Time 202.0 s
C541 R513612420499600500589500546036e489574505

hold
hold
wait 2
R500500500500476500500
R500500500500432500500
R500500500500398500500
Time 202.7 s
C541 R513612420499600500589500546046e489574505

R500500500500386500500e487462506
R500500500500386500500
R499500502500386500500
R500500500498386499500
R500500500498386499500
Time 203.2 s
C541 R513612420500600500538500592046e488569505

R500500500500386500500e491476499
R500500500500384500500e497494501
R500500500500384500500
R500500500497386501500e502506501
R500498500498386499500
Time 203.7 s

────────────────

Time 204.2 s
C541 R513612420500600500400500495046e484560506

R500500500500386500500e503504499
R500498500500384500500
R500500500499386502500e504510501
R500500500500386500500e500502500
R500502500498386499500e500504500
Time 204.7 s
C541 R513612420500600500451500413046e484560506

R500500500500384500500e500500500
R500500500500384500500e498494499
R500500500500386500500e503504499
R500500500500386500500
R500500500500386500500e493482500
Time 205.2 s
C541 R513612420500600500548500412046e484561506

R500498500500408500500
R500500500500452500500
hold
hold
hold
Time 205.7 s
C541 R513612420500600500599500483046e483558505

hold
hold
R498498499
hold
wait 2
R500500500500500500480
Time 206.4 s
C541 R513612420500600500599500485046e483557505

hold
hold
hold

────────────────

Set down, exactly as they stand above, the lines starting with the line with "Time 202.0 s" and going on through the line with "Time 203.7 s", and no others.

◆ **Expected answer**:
Time 202.0 s
C541 R513612420499600500589500546036e489574505

hold
hold
wait 2
R500500500500476500500
R500500500500432500500
R500500500500398500500
Time 202.7 s
C541 R513612420499600500589500546046e489574505

R500500500500386500500e487462506
R500500500500386500500
R499500502500386500500
R500500500498386499500
R500500500498386499500
Time 203.2 s
C541 R513612420500600500538500592046e488569505

R500500500500386500500e491476499
R500500500500384500500e497494501
R500500500500384500500
R500500500497386501500e502506501
R500498500498386499500
Time 203.7 s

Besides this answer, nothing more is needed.